Der Bewerberprozess unter neuen Bedingungen

Konzept für eine effiziente, onlinegestützte Mitarbeitersuche

Heutzutage suchen sich Unternehmen nicht mehr ihre Mitarbeiter aus, sondern Arbeitnehmer ihr Unternehmen. Durch den Wandel ist es essenziell, auch den Bewerberprozess an die neuen Bedingungen anzupassen. Denn sowohl der Bewerber als auch das Unternehmen suchen nach dem passenden Fit. In der 17. Folge unseres Podcasts Creating Relevance sprechen wir mit Alexander von Zedtwitz über die effiziente, onlinegestützte Mitarbeitersuche. Ihr könnt erfahren ...

✔ warum die menschliche Seite eines Bewerbers unbedingt im Bewerbungsprozess berücksichtigt werden sollte,

✔ wie eine effiziente, onlinegestützte Mitarbeitersuche aussehen kann

✔ und inwiefern Ressourcen eines Unternehmens dadurch gespart werden können.

Der Bewerbungsprozess ist als solches wesentlich transparenter für alle Beteiligten. Der Arbeitnehmer erfährt viel mehr über das Unternehmen, seinen Job und worauf das Augenmerk gelegt wird, und auf der anderen Seite das Unternehmen, das viel tiefer in den Menschen hineingucken kann und eher entscheiden kann, ob der Bewerber eingeladen wird oder nicht. 

Die Vorgehensweise

Unternehmen erhalten Bewerbungen mit einem Anschreiben und einem CV und müssen sich daraufhin ein Bild des Bewerbers machen. Sie entscheiden anhand dieser Unterlagen, ob die jeweilige Person zum Unternehmen und zur ausgeschriebene Stelle passt. Logischerweise baut man sich im Lauf der Zeit ein Muster zur Selektion auf – doch ob diese Selektion wirklich richtig ist und ob die Guten nicht in den Eimer fallen und die Schlechten eingeladen werden, stellt sich erst im Gespräch heraus. Und genau das gilt es im Vorfeld zu klären.

Es gilt im Vorfeld die passenden Fragen zu stellen, die zum einen das Talent des künftigen Mitarbeiters und die Persönlichkeitsmerkmale hinterfragen und das Spannungsfeld Autorität und Verantwortung klären. Es gibt gängige Tests, die man an das eigene Unternehmen und die ausgeschrieben Stelle anpassen kann und Unternehmen erhalten dadurch ein relativ gutes Persönlichkeitsbild des Bewerbers, das dann mit den anderen Unterlagen korrelieren kann.

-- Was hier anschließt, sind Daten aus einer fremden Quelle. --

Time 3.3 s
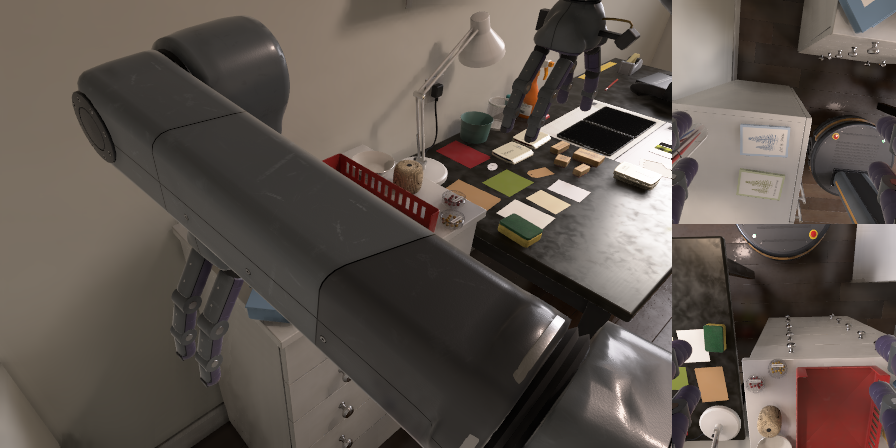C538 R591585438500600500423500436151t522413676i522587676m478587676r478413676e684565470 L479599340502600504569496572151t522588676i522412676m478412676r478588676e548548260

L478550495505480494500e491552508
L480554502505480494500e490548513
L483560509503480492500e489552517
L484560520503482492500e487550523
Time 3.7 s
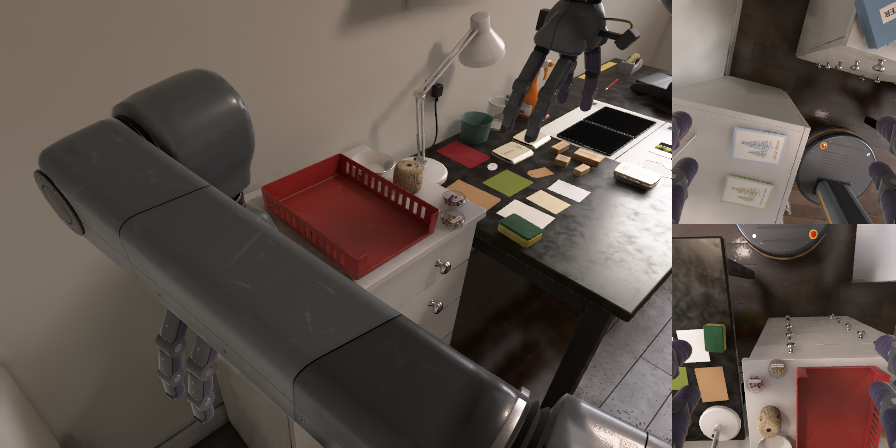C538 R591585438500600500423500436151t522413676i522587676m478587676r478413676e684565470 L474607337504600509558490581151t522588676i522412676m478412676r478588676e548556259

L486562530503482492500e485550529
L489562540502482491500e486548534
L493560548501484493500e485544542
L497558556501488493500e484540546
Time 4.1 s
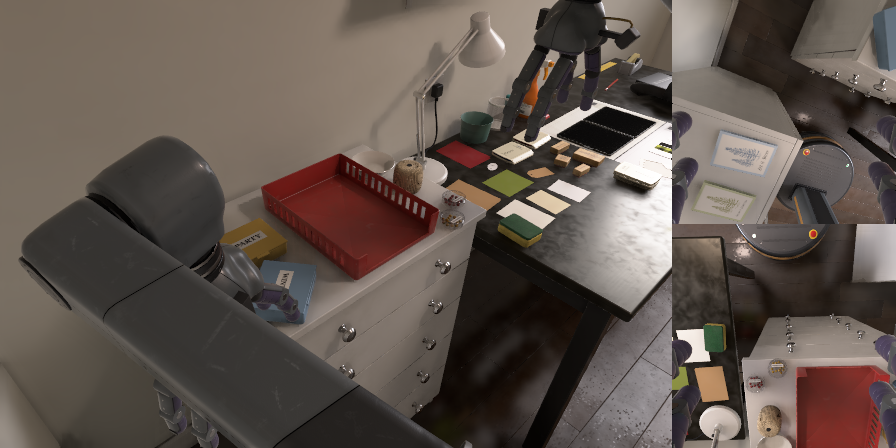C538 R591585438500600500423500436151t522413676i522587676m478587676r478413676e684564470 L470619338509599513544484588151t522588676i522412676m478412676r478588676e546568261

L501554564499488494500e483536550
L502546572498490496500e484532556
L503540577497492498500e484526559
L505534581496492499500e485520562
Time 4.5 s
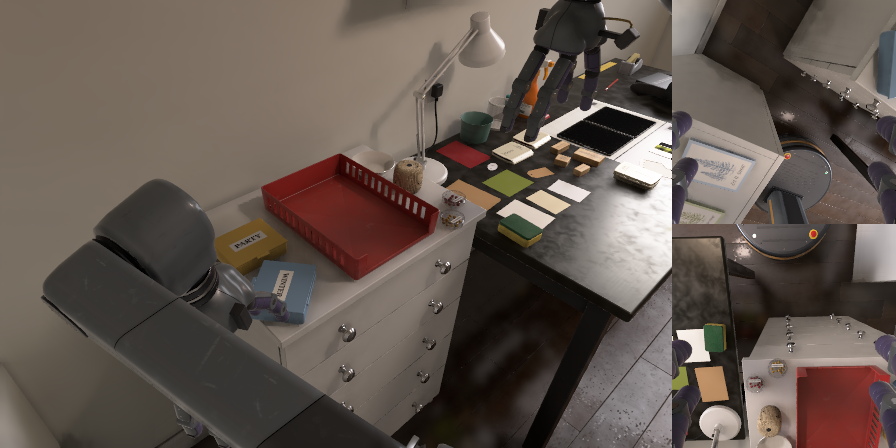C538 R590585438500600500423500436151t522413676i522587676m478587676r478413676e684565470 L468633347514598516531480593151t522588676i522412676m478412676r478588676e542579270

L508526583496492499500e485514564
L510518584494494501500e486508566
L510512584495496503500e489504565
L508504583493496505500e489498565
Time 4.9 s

Die Tests enttarnen im Vorfeld Hidden Champions und das kann nur zum Vorteil eines Unternehmens sein.

Die Vorteile

Häufig werden Stellen ausgeschrieben, bei denen ein Studium erforderlich ist. Ein Bewerber, der diese Kriterien nicht erfüllt, muss jedoch nicht direkt aus der Auswahl fallen. Denn Tests können ergeben, dass der Bewerber eine Granate als Führungskraft ist, obwohl er kein Studium vorweisen kann. Denn die Talents oder die Persönlichkeitsmerkmale zeigen erst, wozu ein Mensch wirklich im Stande ist. Ein Unternehmen sollte der Bewerber als Mensch interessieren und nicht seine Vorgeschichte. Aber auch Bewerber können durch Tests sich selbst besser einschätzen und einen Mehrwert daraus ziehen, auch wenn er beispielsweise den Job nicht erhält.